Limitations & Future Work¶

Dependence on Near-Duplicate Retrieval Quality: The authors acknowledge the entire pipeline is built on the ability to retrieve near-duplicates; how missed detections or false positives (unrelated images treated as near-duplicates) affect performance has not been systematically analyzed. Future work will investigate strategies for filtering irrelevant samples.
Strong Gaussian/Linear Assumptions: Modeling the logit conditional distribution as Gaussian and mean/variance as linearly dependent on quality are simplifications for solvability and fitting; if the actual distribution deviates severely, calibration may fail (as seen with CO-SPY on ReWIND).
Conditional Independence and Equal Prior Assumptions: Bayesian summation assumes versions are conditionally independent given the label and that real/fake priors are equal; in reality, web forwarding chains are highly correlated, which the authors admit is a simplification for tractability.
Adversarial Scenarios Not Considered: Malicious actors could intentionally construct near-duplicates to mislead detectors; this is not covered and is listed as a future direction, along with extending the work to AI-generated video.

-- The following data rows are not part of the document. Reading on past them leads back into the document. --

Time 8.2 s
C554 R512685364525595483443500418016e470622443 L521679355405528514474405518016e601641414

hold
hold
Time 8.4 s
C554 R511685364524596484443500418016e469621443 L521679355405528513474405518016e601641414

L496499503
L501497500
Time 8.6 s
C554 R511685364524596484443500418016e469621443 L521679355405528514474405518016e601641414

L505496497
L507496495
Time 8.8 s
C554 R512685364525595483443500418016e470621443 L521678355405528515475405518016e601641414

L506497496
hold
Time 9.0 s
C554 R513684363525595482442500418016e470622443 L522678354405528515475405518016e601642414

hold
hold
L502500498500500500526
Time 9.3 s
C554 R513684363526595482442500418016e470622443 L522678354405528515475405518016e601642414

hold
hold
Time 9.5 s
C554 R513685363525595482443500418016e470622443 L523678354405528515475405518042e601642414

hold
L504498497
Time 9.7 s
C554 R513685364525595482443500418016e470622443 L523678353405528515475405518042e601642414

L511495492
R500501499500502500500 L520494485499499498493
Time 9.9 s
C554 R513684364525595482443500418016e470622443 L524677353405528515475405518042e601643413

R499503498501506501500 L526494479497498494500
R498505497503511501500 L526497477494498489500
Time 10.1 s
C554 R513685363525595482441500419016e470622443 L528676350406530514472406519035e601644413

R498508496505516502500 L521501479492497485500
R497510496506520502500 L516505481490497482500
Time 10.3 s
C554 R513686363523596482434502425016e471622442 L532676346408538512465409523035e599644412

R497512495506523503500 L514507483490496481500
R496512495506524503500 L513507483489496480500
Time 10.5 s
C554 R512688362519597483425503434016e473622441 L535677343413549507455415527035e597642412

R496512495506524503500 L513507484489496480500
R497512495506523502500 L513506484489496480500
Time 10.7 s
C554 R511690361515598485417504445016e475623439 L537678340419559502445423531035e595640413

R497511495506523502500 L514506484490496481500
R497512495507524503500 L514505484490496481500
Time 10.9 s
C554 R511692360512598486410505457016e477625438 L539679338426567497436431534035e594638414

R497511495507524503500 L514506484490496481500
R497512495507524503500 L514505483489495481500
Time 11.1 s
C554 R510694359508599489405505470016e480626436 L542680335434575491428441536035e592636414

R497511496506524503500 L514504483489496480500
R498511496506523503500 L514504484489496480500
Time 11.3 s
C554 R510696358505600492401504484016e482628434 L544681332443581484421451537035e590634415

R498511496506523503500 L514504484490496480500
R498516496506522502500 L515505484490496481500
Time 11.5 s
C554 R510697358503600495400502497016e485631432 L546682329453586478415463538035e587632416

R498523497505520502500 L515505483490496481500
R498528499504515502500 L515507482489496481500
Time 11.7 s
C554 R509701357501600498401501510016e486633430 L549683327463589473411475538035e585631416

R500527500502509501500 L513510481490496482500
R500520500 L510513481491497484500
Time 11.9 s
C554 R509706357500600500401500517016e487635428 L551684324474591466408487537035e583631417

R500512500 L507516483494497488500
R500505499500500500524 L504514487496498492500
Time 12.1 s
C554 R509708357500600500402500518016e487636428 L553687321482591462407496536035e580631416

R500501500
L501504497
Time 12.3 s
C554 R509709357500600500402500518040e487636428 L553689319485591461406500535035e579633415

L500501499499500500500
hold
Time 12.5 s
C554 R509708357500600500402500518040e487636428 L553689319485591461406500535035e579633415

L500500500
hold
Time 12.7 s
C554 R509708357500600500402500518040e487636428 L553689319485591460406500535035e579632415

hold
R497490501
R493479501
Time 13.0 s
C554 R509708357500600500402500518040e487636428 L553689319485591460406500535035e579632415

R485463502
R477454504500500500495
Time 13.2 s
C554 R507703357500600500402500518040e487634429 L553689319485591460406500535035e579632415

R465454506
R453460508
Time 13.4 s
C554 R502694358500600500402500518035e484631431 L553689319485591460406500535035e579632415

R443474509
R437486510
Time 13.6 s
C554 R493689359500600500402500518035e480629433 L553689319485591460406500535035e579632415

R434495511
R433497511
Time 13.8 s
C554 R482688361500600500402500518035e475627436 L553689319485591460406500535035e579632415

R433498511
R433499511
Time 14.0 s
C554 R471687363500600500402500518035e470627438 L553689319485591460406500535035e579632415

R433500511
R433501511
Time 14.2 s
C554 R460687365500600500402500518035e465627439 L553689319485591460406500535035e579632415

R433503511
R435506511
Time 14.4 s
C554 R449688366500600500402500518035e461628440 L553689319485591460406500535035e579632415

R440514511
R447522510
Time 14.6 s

vs Robustness Data Augmentation [26,27]: They add JPEG/blur augmentation or model social platform noise during training to make single-image detection more resistant to degradation. Ours does not modify the detector or its training; it performs multi-version fusion at inference—the two are orthogonal and QuAD can be layered onto any augmented detector.
vs FOSID [16] (Retrieval-assisted selection of earliest upload): Previous work also faced multi-version scenarios but focused on "selecting one instance most likely to be unprocessed (earliest/original)," which is limited by the unavailability of originals and unreliable timestamps. Ours avoids hard selection, jointly analyzing all near-duplicates with quality calibration weighting, outperforming the "earliest date" baseline (70.3 vs 67.3).
vs Works using IQA for forensics [15,24]: Jiang et al. use IQA scores as discriminative features for deepfakes; Song et al. use IQA for curriculum learning to augment low-quality samples. Ours is different—IQA is only used at inference to calibrate each near-duplicate's detector score and determine fusion weight, explicitly declaring IQA is not a real/fake indicator but a measure of degradation.

Rating¶

Novelty: ⭐⭐⭐⭐⭐ First to systematically handle "multi-version fusion of web near-duplicates" for forensics, reframing single-image detection as credibility-weighted multi-evidence inference.
Experimental Thoroughness: ⭐⭐⭐⭐⭐ 6 SOTA detectors × multiple sorting baselines × two datasets (136k synthetic + 10k real), plus validation of IQA-insensitivity and stable cross-domain transfer.
Writing Quality: ⭐⭐⭐⭐ Motivation progresses logically; Bayesian derivation and Gaussian calibration are clear; numerous charts require careful cross-referencing.
Value: ⭐⭐⭐⭐⭐ Plug-and-play, zero retraining yields ~8-point gains for existing detectors, directly addressing real pain points for fact-checkers/journalists with open data and code.